"This is bigger than football. This is your country and people are dying."
Monday, September 11, 2006
By Ed Bouchette, Pittsburgh Post-Gazette
Terror struck the Steelers deeply five years ago today, just as it did most Americans, and it changed the way they think, act and contemplate their future.
The Steelers have achieved uncommon success in the five years since terrorists rammed two commercial jetliners into the World Trade Center, another into the Pentagon and one far short of its intended target when a passenger uprising caused it to crash into a field in Somerset County. They've won a Super Bowl, and competed in three AFC championship games.
Coincidentally, the Steelers arrived on a chartered jet from Jacksonville the day before the terrorists attacked, having lost the opening game of the 2001 season to the Jaguars. They will prepare this week to fly to Jacksonville for their second game of the season a week from tonight.
Fullback Dan Kreider was in the training room receiving treatment for a calf injury when the news thundered through the team's UPMC training complex that Tuesday morning, an off day for the players. His thoughts were similar to many players who wandered in and out of the trainer's room that day.
"This is bigger than football," Kreider remembers thinking. "This is your country and people are dying."
Many Steelers weren't here yet, still playing in college, such as linebacker Larry Foote, a senior at Michigan then who remains affected by the events of 9/11 five years later.
Foote worries about the future.
"You know these days are coming to an end, I believe, just watching the news and what's going on. Stuff is just crazy. It's going to be a nasty place at any minute. With all these bombs and poverty going on, people are desperate and they're going to do crazy things."
At the University of Florida, Max Starks remembers precisely where he was when his mother called him with the news.
"I was in my dorm room, Hall 95, room 208. It was a Tuesday. I had a late class so I was sleeping in. About 10 o'clock, I got a phone call from my mom: Wake up, wake up, wake up. A plane just crashed into the World Trade Center."
Starks, drafted by the Steelers in 2004 and their starting right tackle, turned on his television.
"It was an eerie feeling. I thought of my freshman roommate, Carlos Perez, who was from Hoboken, N.J. His brother worked in the World Trade Center. The first thing I did was call Carlos. I said 'Carlos, is your brother OK?' He said 'I can't get through, the phones are jammed.' He was really worried.

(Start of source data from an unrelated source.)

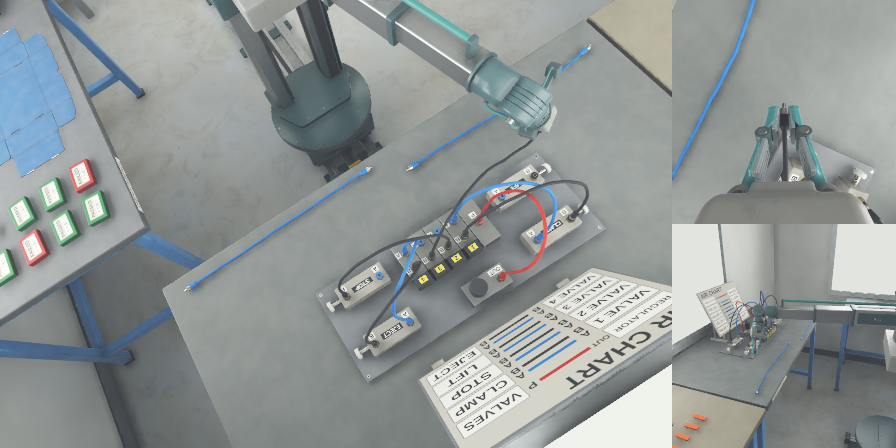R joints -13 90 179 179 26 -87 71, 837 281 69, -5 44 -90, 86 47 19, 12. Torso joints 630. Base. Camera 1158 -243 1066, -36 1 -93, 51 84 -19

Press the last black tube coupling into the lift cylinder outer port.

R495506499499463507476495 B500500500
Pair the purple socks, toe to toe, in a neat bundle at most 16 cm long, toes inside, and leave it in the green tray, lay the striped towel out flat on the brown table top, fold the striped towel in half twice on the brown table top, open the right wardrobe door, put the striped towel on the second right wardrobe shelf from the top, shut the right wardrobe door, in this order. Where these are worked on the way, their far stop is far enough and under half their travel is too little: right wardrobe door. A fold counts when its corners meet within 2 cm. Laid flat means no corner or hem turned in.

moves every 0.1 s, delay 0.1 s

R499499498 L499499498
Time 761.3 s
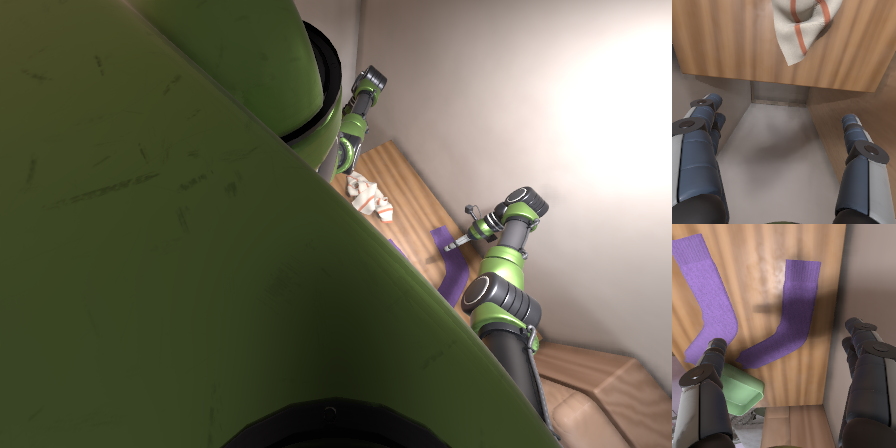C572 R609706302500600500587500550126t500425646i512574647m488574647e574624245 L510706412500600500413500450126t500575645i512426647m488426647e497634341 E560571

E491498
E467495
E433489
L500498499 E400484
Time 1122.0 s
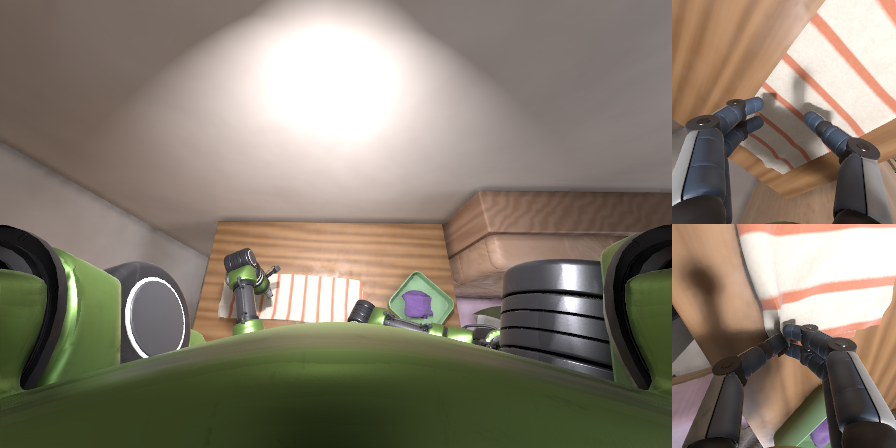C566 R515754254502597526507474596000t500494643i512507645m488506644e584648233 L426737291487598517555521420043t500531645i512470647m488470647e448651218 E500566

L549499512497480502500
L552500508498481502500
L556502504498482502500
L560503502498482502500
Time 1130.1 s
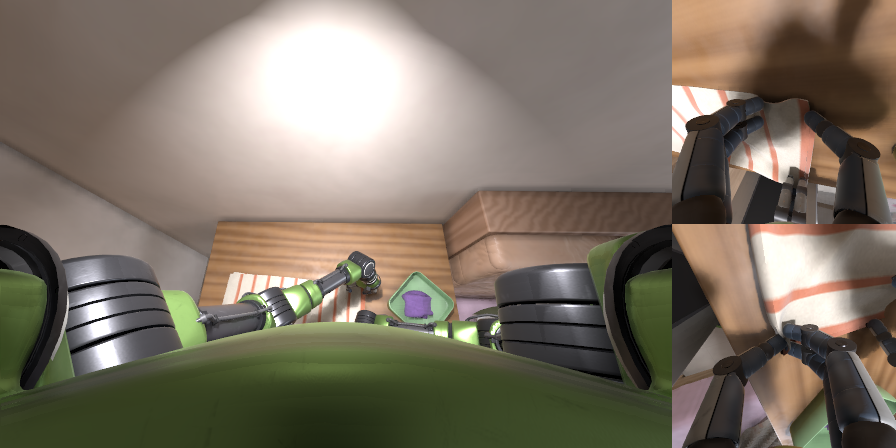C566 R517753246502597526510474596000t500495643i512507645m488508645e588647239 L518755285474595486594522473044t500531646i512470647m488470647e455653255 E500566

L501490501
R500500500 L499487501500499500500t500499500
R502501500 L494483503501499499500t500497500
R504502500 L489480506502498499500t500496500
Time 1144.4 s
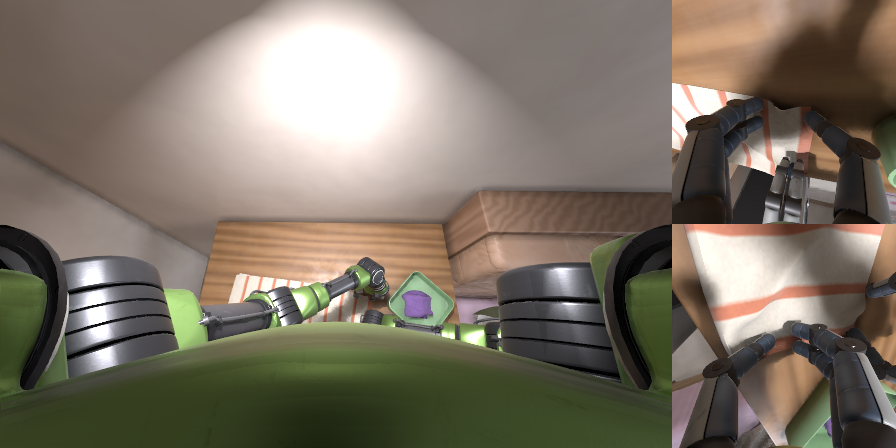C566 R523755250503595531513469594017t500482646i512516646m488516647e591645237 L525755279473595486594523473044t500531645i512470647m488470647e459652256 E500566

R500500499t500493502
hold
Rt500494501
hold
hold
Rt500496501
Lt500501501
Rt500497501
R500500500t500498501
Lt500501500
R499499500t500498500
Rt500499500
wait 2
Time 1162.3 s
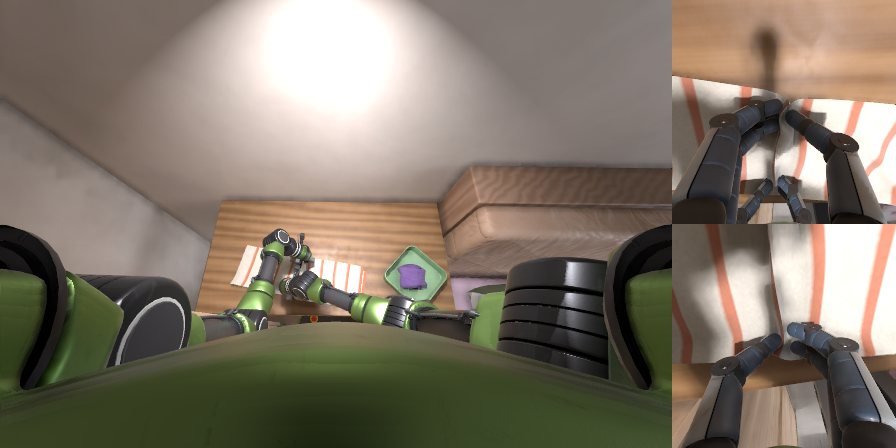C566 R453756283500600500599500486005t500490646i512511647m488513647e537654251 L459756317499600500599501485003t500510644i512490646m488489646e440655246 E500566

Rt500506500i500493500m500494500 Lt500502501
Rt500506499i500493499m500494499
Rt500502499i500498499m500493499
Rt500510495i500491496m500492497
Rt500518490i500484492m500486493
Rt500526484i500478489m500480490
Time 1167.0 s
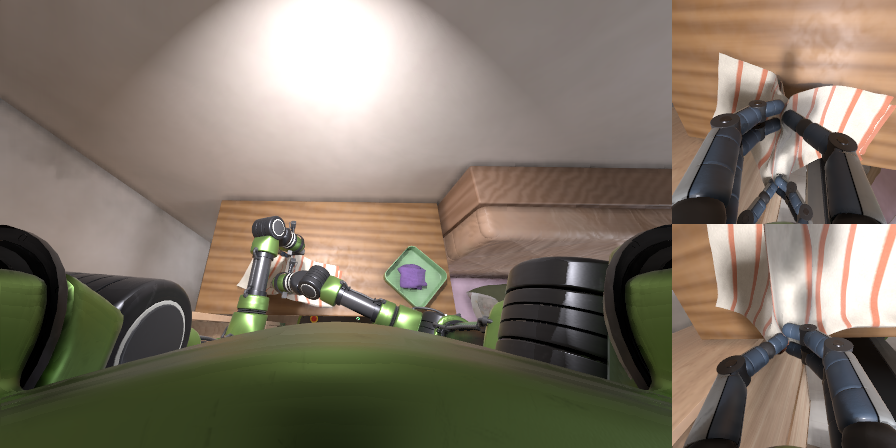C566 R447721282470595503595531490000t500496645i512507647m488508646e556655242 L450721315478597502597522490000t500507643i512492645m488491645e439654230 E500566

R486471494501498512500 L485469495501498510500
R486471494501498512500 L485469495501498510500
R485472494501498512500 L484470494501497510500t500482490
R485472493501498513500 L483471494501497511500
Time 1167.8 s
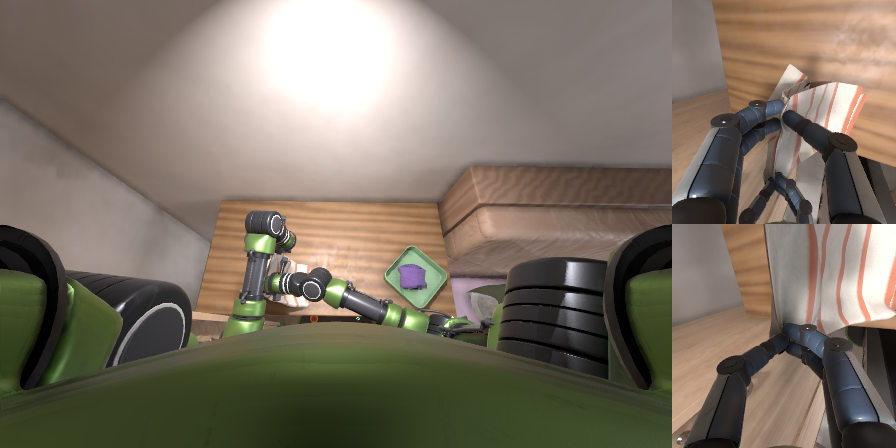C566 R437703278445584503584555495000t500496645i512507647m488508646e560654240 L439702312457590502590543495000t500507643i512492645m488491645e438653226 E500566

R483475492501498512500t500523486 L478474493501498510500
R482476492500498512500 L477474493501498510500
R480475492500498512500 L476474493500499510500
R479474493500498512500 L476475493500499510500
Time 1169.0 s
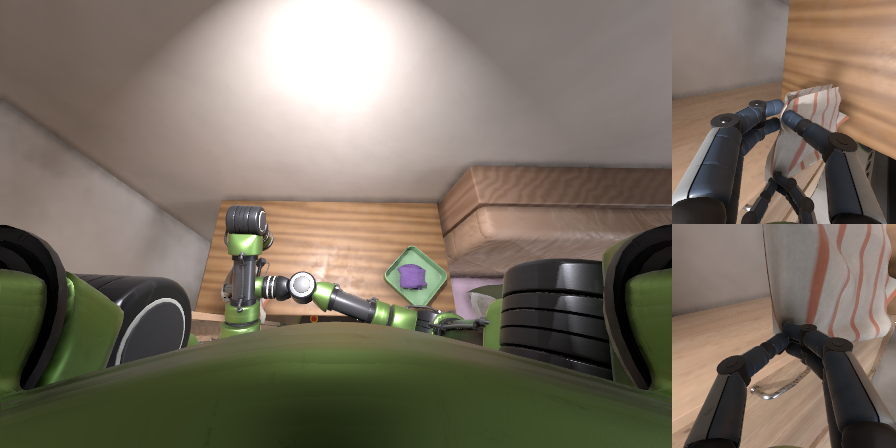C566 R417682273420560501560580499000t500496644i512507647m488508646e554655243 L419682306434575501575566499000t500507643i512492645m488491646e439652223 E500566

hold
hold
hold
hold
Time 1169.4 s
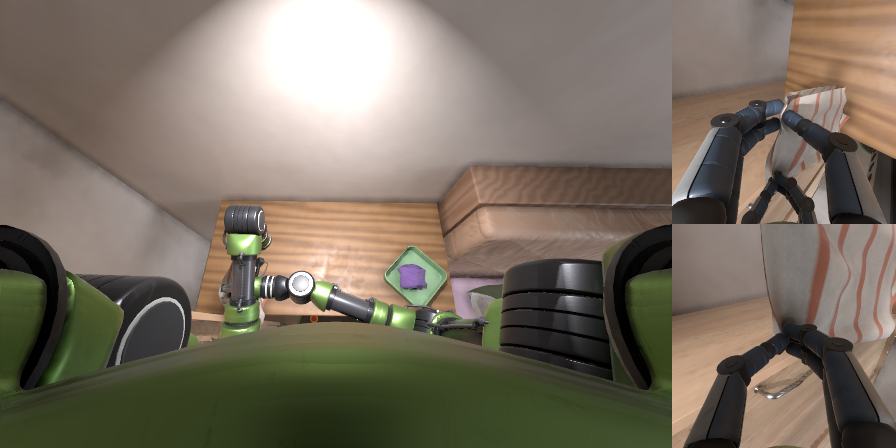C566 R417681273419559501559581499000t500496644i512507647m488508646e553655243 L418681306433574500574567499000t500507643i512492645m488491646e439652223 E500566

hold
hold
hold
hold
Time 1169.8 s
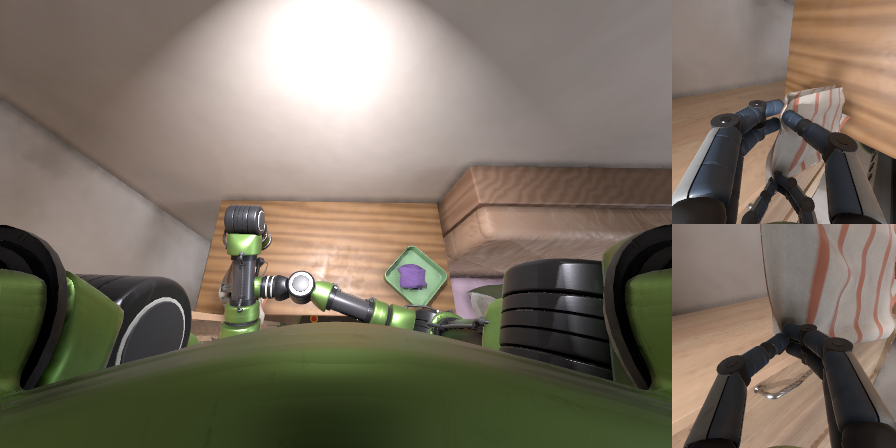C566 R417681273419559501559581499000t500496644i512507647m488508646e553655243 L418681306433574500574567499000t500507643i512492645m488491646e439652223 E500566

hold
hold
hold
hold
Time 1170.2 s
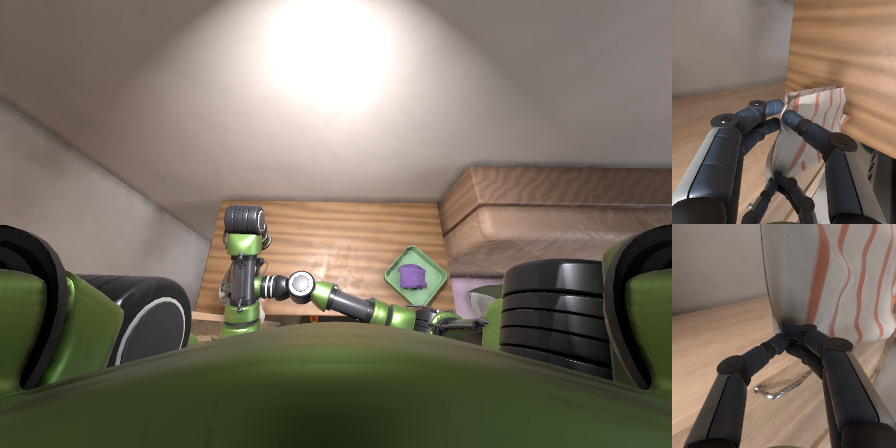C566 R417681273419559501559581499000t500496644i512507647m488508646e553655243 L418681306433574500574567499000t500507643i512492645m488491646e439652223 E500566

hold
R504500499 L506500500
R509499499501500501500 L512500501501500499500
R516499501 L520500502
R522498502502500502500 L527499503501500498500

"Then, I went to class and nobody could focus on class or anything, so the teachers let us out. We went down to the team meeting room and coach [Steve] Spurrier was talking to us about how we have to practice, just in case they still want us to play the game, but 'I don't think the game will be played just for security reasons.' But we need to go about our day, we can't let this mess us up.
"Right before practice, I got a call from Carlos. His brother was late that day for work and missed it by 15 minutes. That was a blessing. It hit that close to home."
Not all of Starks' acquaintances were so lucky.
He coached a powder-puff football team at Florida State. The father of one of his players was a firefighter who died in the WTC collapse.
"It had an impact on everybody for everyday life, not just mine," Starks said. "You look at airport security, you look at things that changed, what's happened in Britain, how the face of this country is changing, how everything's not as private as it used to be, everything has to be open, it has to be out there. You don't feel you have that privacy or that little bit of alone time because someone's watching.
"You have so many people who are so pessimistic about things. I feel the country used to be so much more open about accepting everybody of all cultures. Now, because of this, you start having more prejudice toward other people, minorities, different faiths, of different ethnic backgrounds because of the stereotypes."
Like many business people, the Steelers must fly on jetliners as part of their profession. Because they fly on charters, they may not have the issues that go with flying commercially, but that does not mean they don't worry.
"You think a little more when you're flying, no question about that," Kreider said.
The fullback, who hails from Amish country in Lancaster County, was uplifted by some of the post-9/11 events, though.
"It says a lot about this country as far as the people who stepped up in New York City. I think there are times other countries think we're a spoiled country, but I believe people are resourceful and when the challenge came, people stepped up."